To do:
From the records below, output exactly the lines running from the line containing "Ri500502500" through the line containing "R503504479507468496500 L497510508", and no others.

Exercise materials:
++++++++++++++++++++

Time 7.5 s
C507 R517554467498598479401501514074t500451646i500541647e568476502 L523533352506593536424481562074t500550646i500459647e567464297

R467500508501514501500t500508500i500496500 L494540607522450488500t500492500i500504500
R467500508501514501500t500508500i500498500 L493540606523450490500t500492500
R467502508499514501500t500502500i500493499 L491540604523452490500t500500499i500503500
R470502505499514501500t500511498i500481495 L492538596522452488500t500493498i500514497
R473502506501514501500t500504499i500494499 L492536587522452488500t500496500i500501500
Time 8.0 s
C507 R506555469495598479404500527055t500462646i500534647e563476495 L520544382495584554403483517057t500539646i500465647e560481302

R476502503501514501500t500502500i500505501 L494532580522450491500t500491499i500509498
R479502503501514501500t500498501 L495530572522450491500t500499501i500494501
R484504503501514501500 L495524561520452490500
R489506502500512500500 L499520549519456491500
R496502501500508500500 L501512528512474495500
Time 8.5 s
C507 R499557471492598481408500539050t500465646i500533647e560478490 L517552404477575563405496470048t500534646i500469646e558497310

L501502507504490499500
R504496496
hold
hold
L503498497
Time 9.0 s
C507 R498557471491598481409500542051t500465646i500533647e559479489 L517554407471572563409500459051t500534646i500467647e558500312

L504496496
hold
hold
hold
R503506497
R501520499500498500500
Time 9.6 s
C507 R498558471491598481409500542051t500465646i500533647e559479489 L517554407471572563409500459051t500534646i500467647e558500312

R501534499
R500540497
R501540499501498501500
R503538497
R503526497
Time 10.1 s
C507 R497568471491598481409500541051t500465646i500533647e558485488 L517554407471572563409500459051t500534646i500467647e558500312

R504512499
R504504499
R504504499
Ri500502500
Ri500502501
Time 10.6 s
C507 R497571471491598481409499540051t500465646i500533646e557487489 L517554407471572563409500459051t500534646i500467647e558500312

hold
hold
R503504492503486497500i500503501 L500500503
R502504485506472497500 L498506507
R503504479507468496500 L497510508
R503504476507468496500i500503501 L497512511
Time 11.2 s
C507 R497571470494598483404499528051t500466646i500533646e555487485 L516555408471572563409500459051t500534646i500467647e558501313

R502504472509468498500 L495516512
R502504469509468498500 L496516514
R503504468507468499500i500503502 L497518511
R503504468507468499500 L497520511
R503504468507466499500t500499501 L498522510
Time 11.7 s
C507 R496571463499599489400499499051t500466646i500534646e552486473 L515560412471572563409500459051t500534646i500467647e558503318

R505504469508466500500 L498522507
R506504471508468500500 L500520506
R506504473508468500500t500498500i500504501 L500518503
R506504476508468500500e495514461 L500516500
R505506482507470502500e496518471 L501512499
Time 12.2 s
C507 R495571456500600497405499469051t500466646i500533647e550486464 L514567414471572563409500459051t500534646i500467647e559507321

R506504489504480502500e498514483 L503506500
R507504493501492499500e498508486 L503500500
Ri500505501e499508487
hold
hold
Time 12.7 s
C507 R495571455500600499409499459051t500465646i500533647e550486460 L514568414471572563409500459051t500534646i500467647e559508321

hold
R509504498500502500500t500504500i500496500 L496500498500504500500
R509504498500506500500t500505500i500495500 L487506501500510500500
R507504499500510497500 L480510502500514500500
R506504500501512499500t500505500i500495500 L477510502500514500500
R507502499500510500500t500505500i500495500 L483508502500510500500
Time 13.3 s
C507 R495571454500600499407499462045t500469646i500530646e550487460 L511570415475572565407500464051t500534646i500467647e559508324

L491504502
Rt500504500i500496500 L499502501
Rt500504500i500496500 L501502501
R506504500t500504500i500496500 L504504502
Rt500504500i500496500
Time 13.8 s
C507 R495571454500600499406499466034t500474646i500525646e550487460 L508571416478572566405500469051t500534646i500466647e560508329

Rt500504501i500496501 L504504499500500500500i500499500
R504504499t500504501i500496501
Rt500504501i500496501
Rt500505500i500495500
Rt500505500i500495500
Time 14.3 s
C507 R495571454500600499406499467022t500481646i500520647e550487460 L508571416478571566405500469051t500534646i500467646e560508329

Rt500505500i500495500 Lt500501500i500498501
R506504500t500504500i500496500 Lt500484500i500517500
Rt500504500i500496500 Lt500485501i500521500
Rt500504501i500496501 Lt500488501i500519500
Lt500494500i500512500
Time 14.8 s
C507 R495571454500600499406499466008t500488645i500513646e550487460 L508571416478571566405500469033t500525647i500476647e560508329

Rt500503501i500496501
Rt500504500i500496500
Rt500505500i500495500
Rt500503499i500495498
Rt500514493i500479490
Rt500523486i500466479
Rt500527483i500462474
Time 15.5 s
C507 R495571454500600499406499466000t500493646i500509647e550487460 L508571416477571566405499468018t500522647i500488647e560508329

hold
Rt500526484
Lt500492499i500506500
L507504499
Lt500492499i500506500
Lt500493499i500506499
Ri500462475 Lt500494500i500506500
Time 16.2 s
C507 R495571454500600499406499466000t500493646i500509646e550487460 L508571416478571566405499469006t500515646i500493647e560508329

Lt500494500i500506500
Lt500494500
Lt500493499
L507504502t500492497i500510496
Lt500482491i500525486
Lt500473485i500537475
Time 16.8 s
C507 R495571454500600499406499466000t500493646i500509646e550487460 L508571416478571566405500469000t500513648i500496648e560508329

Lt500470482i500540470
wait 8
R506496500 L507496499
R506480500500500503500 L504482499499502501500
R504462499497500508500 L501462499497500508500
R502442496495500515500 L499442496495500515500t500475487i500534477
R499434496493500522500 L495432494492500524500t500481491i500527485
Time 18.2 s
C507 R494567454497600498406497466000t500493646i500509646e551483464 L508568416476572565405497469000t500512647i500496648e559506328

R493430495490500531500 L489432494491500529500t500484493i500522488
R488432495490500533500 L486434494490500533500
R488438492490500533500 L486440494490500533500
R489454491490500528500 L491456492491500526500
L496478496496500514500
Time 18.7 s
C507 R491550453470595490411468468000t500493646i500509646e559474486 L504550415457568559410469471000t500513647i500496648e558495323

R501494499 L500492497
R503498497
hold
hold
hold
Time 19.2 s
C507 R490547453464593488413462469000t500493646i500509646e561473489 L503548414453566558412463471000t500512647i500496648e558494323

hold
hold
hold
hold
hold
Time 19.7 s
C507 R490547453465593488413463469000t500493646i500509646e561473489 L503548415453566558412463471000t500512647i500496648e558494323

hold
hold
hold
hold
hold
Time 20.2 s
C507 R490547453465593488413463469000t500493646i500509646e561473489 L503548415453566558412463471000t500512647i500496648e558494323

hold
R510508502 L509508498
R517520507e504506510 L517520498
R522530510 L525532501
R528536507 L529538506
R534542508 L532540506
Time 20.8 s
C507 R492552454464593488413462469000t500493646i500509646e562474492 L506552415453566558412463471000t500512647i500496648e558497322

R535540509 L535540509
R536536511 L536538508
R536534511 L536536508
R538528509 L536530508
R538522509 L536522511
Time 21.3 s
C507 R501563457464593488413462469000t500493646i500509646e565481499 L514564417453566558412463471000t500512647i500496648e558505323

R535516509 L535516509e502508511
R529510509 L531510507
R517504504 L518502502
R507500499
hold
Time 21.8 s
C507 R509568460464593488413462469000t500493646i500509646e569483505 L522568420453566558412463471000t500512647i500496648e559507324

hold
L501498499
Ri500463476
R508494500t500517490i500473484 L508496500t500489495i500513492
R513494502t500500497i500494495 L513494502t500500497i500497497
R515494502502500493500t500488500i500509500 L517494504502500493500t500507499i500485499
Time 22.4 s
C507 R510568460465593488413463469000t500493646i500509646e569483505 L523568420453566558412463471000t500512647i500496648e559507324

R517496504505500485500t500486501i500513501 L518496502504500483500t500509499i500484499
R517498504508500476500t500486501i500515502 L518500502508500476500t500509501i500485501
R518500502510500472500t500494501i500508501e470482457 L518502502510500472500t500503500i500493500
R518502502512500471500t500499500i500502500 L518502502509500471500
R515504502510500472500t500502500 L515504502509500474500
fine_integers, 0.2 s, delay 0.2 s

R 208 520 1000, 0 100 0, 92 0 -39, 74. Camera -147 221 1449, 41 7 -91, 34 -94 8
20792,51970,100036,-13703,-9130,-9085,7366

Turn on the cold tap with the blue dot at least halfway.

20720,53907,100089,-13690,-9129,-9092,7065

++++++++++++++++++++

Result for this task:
Ri500502500
Ri500502501
Time 10.6 s
C507 R497571471491598481409499540051t500465646i500533646e557487489 L517554407471572563409500459051t500534646i500467647e558500312

hold
hold
R503504492503486497500i500503501 L500500503
R502504485506472497500 L498506507
R503504479507468496500 L497510508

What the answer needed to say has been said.